変な女
残りは、近日中にあげます
浅井祐。僕の名前。
蓮杖院ハルナ。目の前の女子の名前、かっこ自称。
現在、高校の下駄箱前。
かえってドラマの再放送でも見ようとしていたところに現れたこの女は、さっきから僕の進路をふさいで動かない。
「頼むからどいてください…」
「いやだ」
「僕、とってもいそいでるんですよ」
「うそだ」
「このままだと取り返しのつかないことになります(ドラマを見逃してしまいます)」
「関係ない」
さっきからこの調子。

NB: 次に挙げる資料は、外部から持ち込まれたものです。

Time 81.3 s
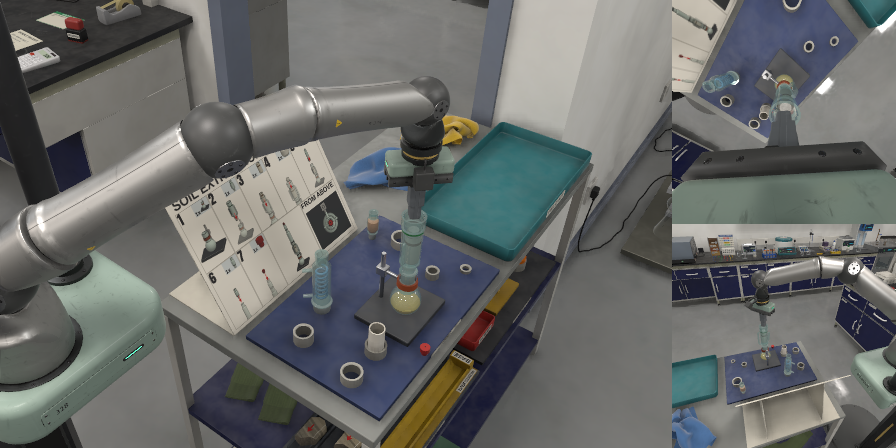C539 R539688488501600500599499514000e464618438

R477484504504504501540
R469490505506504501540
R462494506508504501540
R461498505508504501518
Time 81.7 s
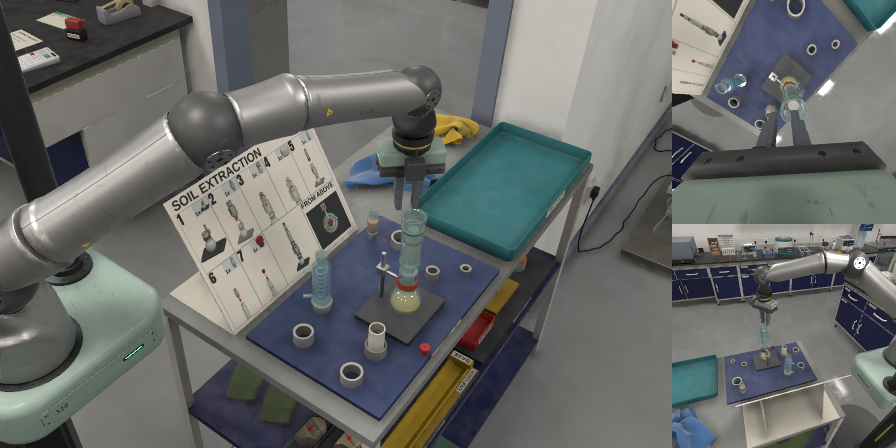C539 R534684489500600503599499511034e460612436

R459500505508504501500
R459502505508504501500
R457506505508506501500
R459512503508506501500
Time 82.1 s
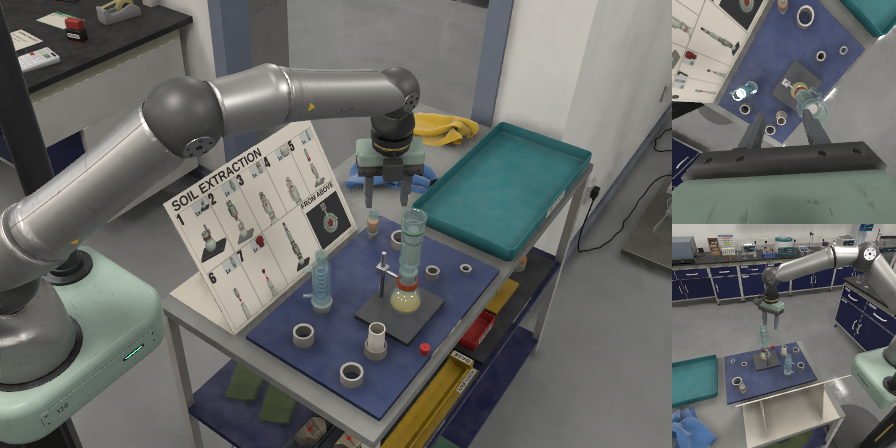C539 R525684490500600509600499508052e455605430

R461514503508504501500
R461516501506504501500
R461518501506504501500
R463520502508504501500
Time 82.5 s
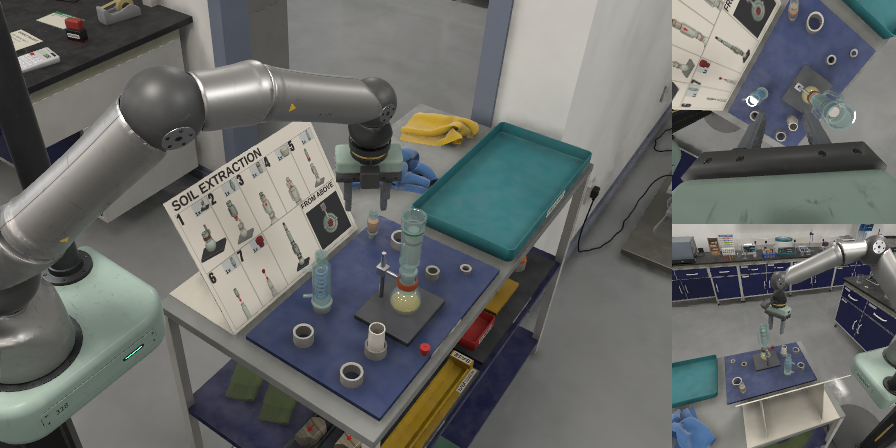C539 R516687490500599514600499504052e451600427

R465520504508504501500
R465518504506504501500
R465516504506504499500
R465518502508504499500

こっちの都合なんて考えていない。
「私はな」
女が無表情にいう。
「お前のことが気になって仕方ない」
「……」
「こんな気持ち初めてだ」
「……」
「たぶんきっと恋なんだと思う」
「……」
「聞いているのか?」
「はぁ…」
どうしてこうなった。
この女が僕につきまとうようになったのは丁度梅雨明けの頃だった。
どこかの世界のお決まりのように校舎裏に呼び出され、あろうことか告白された。
いや、告白はいい。ただ、動機がおかしかった。
それは彼女の下校時の出来事だった。土砂降りの雨の中彼女は走っていた。目の前に一人の少年が、おそらく捨られたであろう猫の入った段ボール箱を見ていた。
少年はおもむろにカバンからタオルを取り出すと、そのタオルに優しく猫をつつみ歩き去った。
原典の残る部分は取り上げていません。